Mis en place dans chaque département ministériel, un comité de l’audit interne est présidé par le ou les ministres concernés ou leur représentant. Le ministre désigne le responsable de la fonction d'audit interne, qui lui est rattaché et qui dirige une mission ministérielle d'audit interne.

Le comité de l’audit interne définit la politique d'audit interne du département ministériel, approuve le plan d'audit interne, s'assure de la mise en œuvre des recommandations formulées dans les rapports d'audit interne, garantit l'indépendance, le professionnalisme et l'objectivité des auditeurs internes dans l'exercice de leurs missions d'assurance et de conseil, évalue la qualité du dispositif de contrôle interne, transmet le résultat des audits ministériels aux directions responsables d'un système de contrôle interne interministériel lorsqu'ils relèvent de leur champ et rend compte aux ministres concernés.

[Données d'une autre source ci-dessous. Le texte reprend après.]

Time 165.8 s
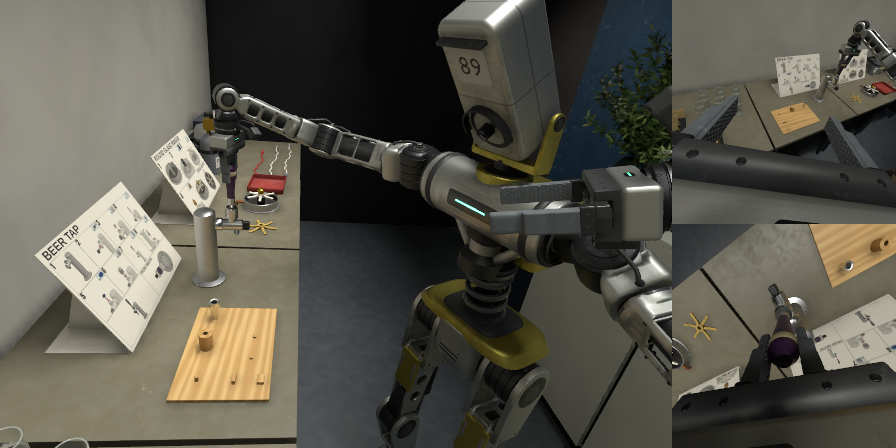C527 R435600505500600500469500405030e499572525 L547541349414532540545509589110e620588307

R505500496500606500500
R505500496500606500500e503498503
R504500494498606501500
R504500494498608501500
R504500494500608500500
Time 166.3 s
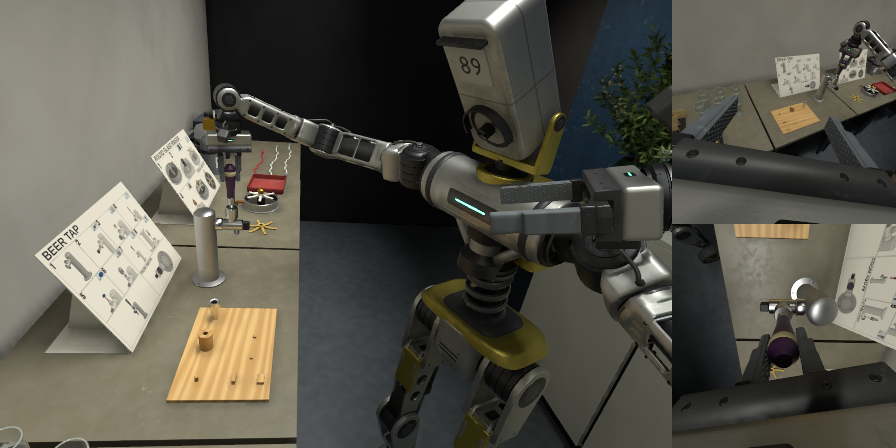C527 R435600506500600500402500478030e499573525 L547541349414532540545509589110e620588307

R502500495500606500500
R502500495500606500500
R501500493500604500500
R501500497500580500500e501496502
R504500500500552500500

Cette politique de contrôle et d'audit internes comporte une dimension interministérielle. Sans préjudice des compétences dévolues au secrétariat général de la défense et de la sécurité nationale, elle s'intéresse aux fonctions transversales comme les ressources humaines, le budget, la comptabilité, les systèmes d'information, les achats publics et l'immobilier.

Un comité interministériel du contrôle et de l’audit internes est créé auprès du ministre chargé de la réforme de l'Etat. Il se réunit au moins une fois par an et est présidé par le ministre chargé de la réforme de l'Etat.

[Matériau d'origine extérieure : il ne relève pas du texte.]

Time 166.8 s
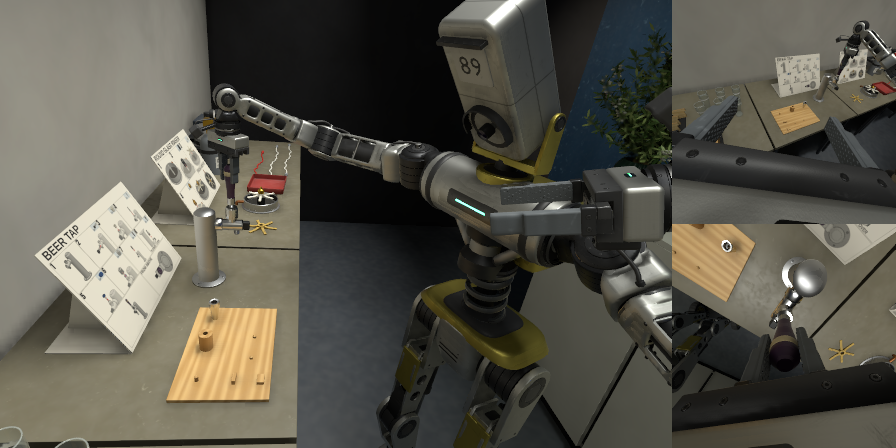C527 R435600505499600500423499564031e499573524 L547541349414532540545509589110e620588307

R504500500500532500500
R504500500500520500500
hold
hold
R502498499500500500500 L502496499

Il est composé du secrétaire général de la défense et de la sécurité nationale, des secrétaires généraux des départements ministériels, du délégué interministériel à la transformation publique, du directeur interministériel du numérique ou leur représentant, des directeurs généraux des finances publiques et de l'administration et de la fonction publique, des directeurs du budget, des achats de l'Etat, de l'immobilier de l'Etat, de l'Agence française anticorruption, des responsables ministériels de l'audit interne et des personnalités qualifiées désignées par arrêté du Premier ministre, sur proposition du ministre chargé de la réforme de l'Etat. Parmi ces personnalités qualifiées, est désigné par le ministre un vice-président chargé de le suppléer en cas d'absence ou d'empêchement.

Le comité veille à l'harmonisation des méthodes et pratiques dans la conception et la mise en œuvre des systèmes de contrôle et d'audit internes et anime la démarche de constitution de référentiels interministériels de contrôle interne sur les fonctions transversales précitées en associant les directions concernées.

Il identifie des risques interministériels et programme des audits interministériels ciblés confiés à un ou plusieurs services d'audits ministériels et formule toute recommandation visant à l'amélioration des dispositifs de contrôle et d'audit internes ministériels et à la meilleure prise en compte des risques interministériels.

Il s’assure que les résultats des audits internes, lorsqu'ils portent sur un champ d'un système de contrôle interne interministériel, soient transmis à la direction interministérielle qui en est responsable lorsqu'ils relèvent de son champ et veille à la professionnalisation des acteurs du contrôle et de l'audit, notamment par la diffusion des bonnes pratiques. A cet effet, il s'assure de l'existence et de la qualité d'une offre de formation des agents de l'Etat.